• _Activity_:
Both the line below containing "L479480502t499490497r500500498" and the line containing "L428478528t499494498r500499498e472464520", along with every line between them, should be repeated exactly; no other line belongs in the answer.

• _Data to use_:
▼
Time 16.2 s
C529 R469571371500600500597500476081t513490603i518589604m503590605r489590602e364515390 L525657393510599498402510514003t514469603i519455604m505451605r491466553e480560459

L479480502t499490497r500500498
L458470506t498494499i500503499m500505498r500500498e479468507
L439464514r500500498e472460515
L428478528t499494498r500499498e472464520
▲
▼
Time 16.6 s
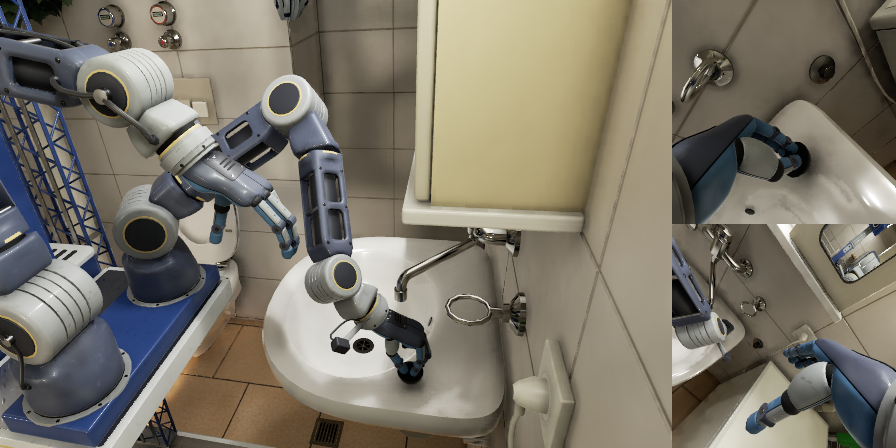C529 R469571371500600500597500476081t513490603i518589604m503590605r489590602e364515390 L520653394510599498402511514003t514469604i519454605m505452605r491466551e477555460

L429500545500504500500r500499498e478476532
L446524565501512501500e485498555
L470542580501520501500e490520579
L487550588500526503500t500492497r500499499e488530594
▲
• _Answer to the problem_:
L479480502t499490497r500500498
L458470506t498494499i500503499m500505498r500500498e479468507
L439464514r500500498e472460515
L428478528t499494498r500499498e472464520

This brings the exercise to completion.